Le lanciai un’occhiataccia.
«Parlando seriamente, Raul, questa è una faccenda fra te ed Aenea. Posso solo dirti che sei l’unico uomo di cui lei abbia mai parlato e, per quanto ne so, l’unico che abbia mai amato.»
«Come diavolo fai a…» cominciai, furioso, ma mi costrinsi a chiudere la bocca. Le diedi goffamente dei colpetti sul braccio e il movimento iniziò a farmi girare sul mio asse. Non è facile stare vicino a qualcuno, a gravità zero, senza toccarlo. «Grazie, Rachel» conclusi.
«Sei pronto a vedere tutti gli altri?»
Inspirai a fondo. «Quasi. La superficie della capsula può diventare riflettente?»
«Capsula, luminosità novanta per cento» ordinò Rachel. «Alta riflessività interna.» A me disse: «Ti controlli allo specchio prima del grande appuntamento?».
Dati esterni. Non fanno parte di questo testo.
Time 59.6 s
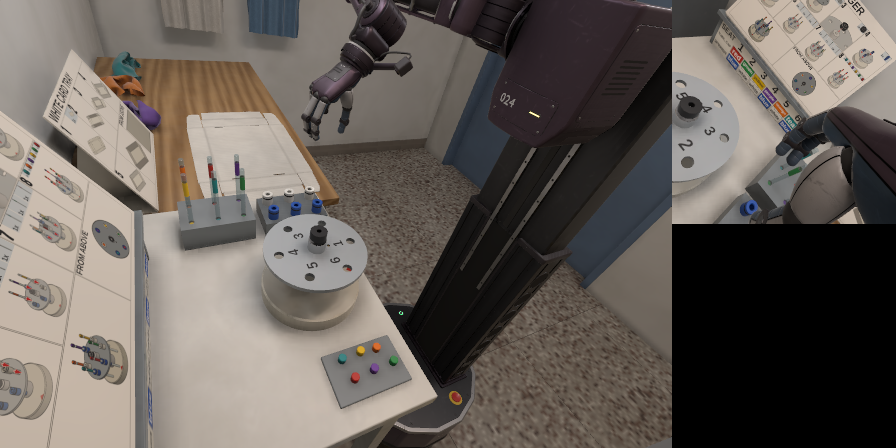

La parete era diventata riflettente quasi quanto una pozza d’acqua cheta; non uno specchio perfetto, ma abbastanza chiara e luminosa da mostrarmi un Raul Endymion con cicatrici sul viso e la testa pelata, cuoio capelluto roseo come pelle di neonato, tracce di lividi e di gonfiori intorno agli occhi, magro, molto magro. Ossa e muscoli del viso e della parte superiore del corpo parevano abbozzati a tratti di carboncino. Gli occhi parevano diversi.
«Cristo santo» ripetei.
Rachel mi rivolse un gesto. «Il robochirurgo ti voleva trattenere ancora una settimana, ma Aenea non poteva aspettare. Le cicatrici non sono permanenti, la maggior parte, almeno. I medicinali che la capsula ti ha somministrato per endovena si prendono cura della rigenerazione. Fra un paio di settimane standard cominceranno a ricrescerti i capelli.»
Mi toccai il cuoio capelluto: era come accarezzare il sedere coperto di cicatrici e ipersensibile di un orrendo neonato. «Un paio di settimane» dissi. «Magnifico. Fottutamente magnifico.»